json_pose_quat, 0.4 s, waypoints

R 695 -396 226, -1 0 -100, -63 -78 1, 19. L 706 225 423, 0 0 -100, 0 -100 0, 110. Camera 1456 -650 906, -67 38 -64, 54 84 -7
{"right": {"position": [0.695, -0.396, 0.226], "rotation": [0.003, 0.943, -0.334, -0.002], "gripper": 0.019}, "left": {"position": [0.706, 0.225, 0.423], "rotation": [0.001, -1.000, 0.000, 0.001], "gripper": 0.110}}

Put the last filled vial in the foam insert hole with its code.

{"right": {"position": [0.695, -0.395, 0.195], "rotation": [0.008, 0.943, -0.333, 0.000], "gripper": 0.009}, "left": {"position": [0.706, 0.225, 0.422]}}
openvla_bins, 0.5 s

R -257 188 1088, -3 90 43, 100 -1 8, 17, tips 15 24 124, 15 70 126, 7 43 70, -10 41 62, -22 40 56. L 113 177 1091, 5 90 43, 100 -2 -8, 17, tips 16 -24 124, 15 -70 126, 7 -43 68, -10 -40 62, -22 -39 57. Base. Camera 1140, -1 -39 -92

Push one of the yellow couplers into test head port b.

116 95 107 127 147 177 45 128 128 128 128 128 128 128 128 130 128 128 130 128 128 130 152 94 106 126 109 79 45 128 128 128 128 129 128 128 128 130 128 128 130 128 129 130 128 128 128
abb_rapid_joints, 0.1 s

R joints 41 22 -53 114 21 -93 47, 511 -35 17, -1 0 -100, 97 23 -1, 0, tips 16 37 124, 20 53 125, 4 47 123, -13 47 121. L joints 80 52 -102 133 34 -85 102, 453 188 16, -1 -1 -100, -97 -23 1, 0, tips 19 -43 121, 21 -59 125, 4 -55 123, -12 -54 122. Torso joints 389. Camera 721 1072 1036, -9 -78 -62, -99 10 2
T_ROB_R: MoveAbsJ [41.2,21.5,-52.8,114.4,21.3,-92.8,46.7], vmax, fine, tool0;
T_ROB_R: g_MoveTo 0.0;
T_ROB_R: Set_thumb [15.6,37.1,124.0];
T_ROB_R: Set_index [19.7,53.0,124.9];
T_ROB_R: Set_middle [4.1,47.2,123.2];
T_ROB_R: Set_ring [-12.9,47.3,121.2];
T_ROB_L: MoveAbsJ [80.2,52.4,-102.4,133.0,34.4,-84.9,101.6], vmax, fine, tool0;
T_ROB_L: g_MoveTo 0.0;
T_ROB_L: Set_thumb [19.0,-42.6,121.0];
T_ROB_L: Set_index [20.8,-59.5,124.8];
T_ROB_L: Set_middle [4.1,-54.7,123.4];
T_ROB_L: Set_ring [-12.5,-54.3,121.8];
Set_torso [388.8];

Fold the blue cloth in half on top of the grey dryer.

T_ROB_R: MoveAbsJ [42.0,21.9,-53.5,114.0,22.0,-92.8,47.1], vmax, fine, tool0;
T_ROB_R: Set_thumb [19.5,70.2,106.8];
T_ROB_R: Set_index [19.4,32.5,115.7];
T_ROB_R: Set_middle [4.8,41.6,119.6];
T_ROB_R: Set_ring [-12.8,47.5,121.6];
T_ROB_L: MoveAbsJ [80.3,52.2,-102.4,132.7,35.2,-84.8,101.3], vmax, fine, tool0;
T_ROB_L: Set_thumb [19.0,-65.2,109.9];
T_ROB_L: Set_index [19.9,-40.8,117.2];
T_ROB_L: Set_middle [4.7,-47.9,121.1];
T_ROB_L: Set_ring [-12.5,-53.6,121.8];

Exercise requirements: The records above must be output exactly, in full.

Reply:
json_pose_quat, 0.4 s, waypoints

R 695 -396 226, -1 0 -100, -63 -78 1, 19. L 706 225 423, 0 0 -100, 0 -100 0, 110. Camera 1456 -650 906, -67 38 -64, 54 84 -7
{"right": {"position": [0.695, -0.396, 0.226], "rotation": [0.003, 0.943, -0.334, -0.002], "gripper": 0.019}, "left": {"position": [0.706, 0.225, 0.423], "rotation": [0.001, -1.000, 0.000, 0.001], "gripper": 0.110}}

Put the last filled vial in the foam insert hole with its code.

{"right": {"position": [0.695, -0.395, 0.195], "rotation": [0.008, 0.943, -0.333, 0.000], "gripper": 0.009}, "left": {"position": [0.706, 0.225, 0.422]}}
openvla_bins, 0.5 s

R -257 188 1088, -3 90 43, 100 -1 8, 17, tips 15 24 124, 15 70 126, 7 43 70, -10 41 62, -22 40 56. L 113 177 1091, 5 90 43, 100 -2 -8, 17, tips 16 -24 124, 15 -70 126, 7 -43 68, -10 -40 62, -22 -39 57. Base. Camera 1140, -1 -39 -92

Push one of the yellow couplers into test head port b.

116 95 107 127 147 177 45 128 128 128 128 128 128 128 128 130 128 128 130 128 128 130 152 94 106 126 109 79 45 128 128 128 128 129 128 128 128 130 128 128 130 128 129 130 128 128 128
abb_rapid_joints, 0.1 s

R joints 41 22 -53 114 21 -93 47, 511 -35 17, -1 0 -100, 97 23 -1, 0, tips 16 37 124, 20 53 125, 4 47 123, -13 47 121. L joints 80 52 -102 133 34 -85 102, 453 188 16, -1 -1 -100, -97 -23 1, 0, tips 19 -43 121, 21 -59 125, 4 -55 123, -12 -54 122. Torso joints 389. Camera 721 1072 1036, -9 -78 -62, -99 10 2
T_ROB_R: MoveAbsJ [41.2,21.5,-52.8,114.4,21.3,-92.8,46.7], vmax, fine, tool0;
T_ROB_R: g_MoveTo 0.0;
T_ROB_R: Set_thumb [15.6,37.1,124.0];
T_ROB_R: Set_index [19.7,53.0,124.9];
T_ROB_R: Set_middle [4.1,47.2,123.2];
T_ROB_R: Set_ring [-12.9,47.3,121.2];
T_ROB_L: MoveAbsJ [80.2,52.4,-102.4,133.0,34.4,-84.9,101.6], vmax, fine, tool0;
T_ROB_L: g_MoveTo 0.0;
T_ROB_L: Set_thumb [19.0,-42.6,121.0];
T_ROB_L: Set_index [20.8,-59.5,124.8];
T_ROB_L: Set_middle [4.1,-54.7,123.4];
T_ROB_L: Set_ring [-12.5,-54.3,121.8];
Set_torso [388.8];

Fold the blue cloth in half on top of the grey dryer.

T_ROB_R: MoveAbsJ [42.0,21.9,-53.5,114.0,22.0,-92.8,47.1], vmax, fine, tool0;
T_ROB_R: Set_thumb [19.5,70.2,106.8];
T_ROB_R: Set_index [19.4,32.5,115.7];
T_ROB_R: Set_middle [4.8,41.6,119.6];
T_ROB_R: Set_ring [-12.8,47.5,121.6];
T_ROB_L: MoveAbsJ [80.3,52.2,-102.4,132.7,35.2,-84.8,101.3], vmax, fine, tool0;
T_ROB_L: Set_thumb [19.0,-65.2,109.9];
T_ROB_L: Set_index [19.9,-40.8,117.2];
T_ROB_L: Set_middle [4.7,-47.9,121.1];
T_ROB_L: Set_ring [-12.5,-53.6,121.8];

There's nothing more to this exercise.